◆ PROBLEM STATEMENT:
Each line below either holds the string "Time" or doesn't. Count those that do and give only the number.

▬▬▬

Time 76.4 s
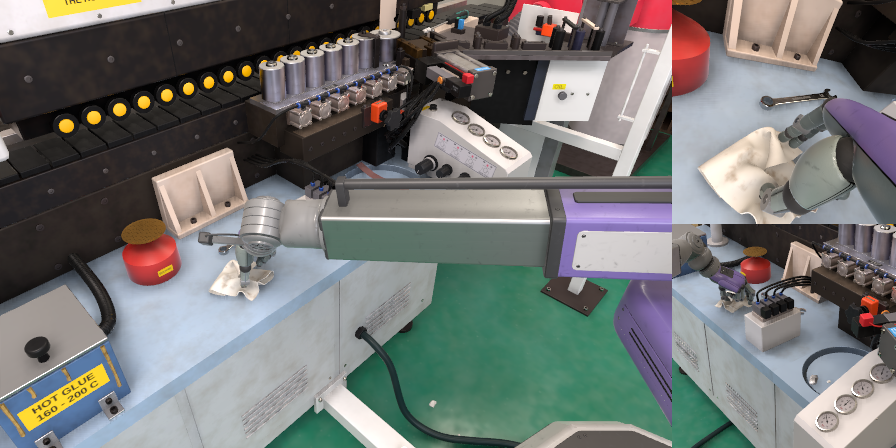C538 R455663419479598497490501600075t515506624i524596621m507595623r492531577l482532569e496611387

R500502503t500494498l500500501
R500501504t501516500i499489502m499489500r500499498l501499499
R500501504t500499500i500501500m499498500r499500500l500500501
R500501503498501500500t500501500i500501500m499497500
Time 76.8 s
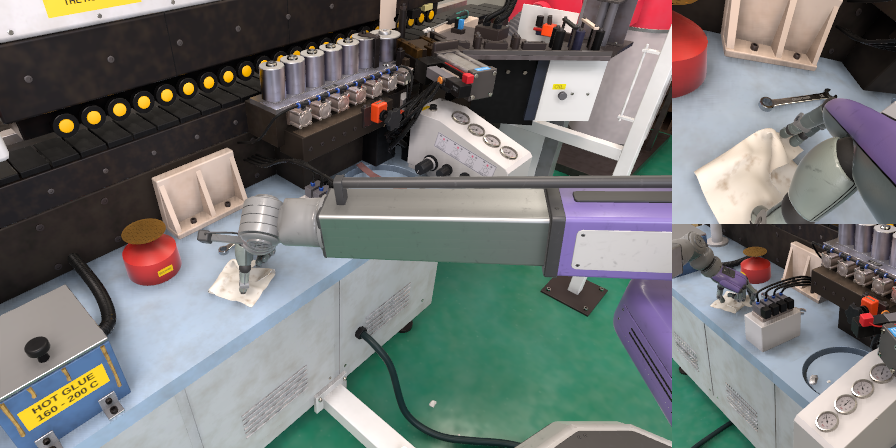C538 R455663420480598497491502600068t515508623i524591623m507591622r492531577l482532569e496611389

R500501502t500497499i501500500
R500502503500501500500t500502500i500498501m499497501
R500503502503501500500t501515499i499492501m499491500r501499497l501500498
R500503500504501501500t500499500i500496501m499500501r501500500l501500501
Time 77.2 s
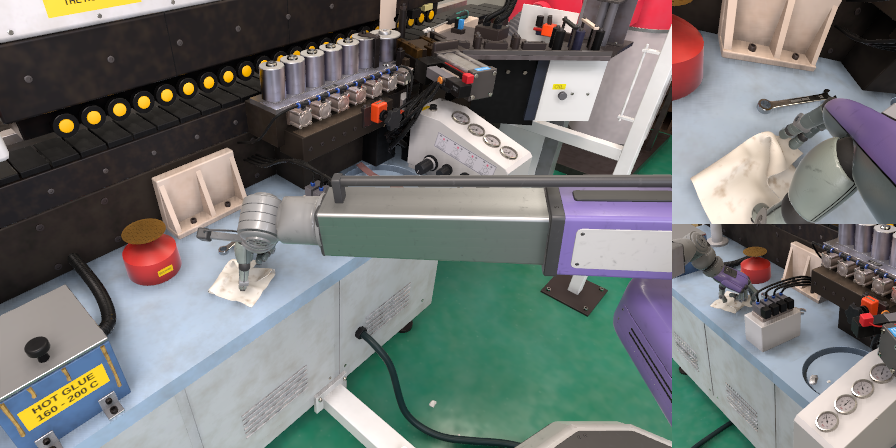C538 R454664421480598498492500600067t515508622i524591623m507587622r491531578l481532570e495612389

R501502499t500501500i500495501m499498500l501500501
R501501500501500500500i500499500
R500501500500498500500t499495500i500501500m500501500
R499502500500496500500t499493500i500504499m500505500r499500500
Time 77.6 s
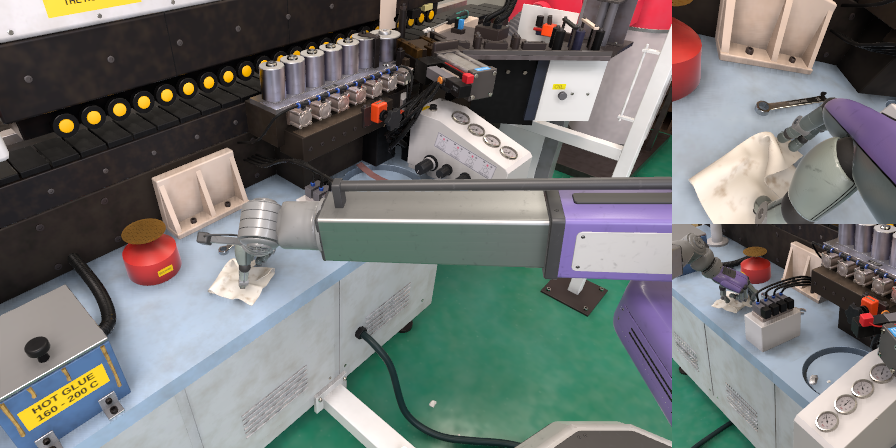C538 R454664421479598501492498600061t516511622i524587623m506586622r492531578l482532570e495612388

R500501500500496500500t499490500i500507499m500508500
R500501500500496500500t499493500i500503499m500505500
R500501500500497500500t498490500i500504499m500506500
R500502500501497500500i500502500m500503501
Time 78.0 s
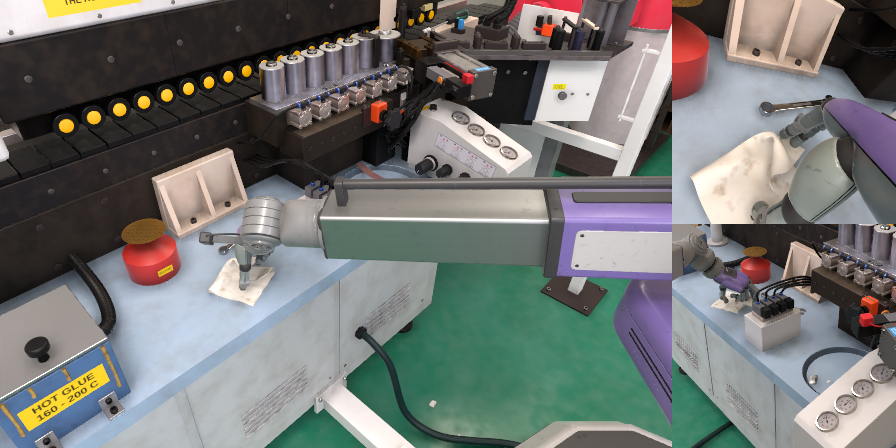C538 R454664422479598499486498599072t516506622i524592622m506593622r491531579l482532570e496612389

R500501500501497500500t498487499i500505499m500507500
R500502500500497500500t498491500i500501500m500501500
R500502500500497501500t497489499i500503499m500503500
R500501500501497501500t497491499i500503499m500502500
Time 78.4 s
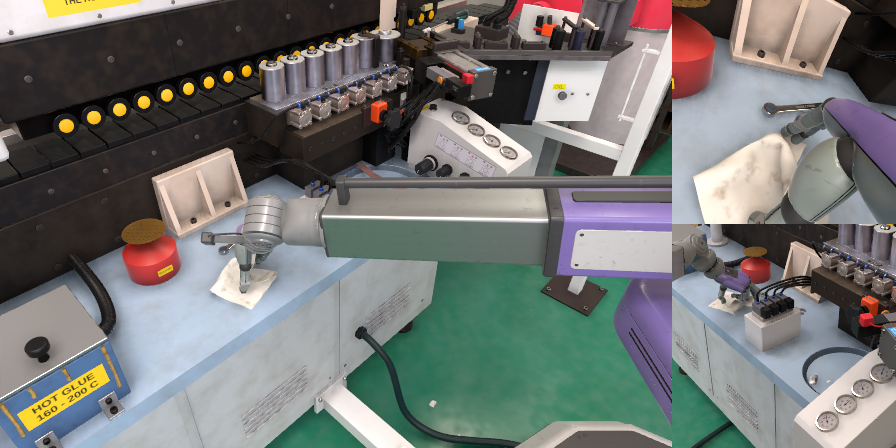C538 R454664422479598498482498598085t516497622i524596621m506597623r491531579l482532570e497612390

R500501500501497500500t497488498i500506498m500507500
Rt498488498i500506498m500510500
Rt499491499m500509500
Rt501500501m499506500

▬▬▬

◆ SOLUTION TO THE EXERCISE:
6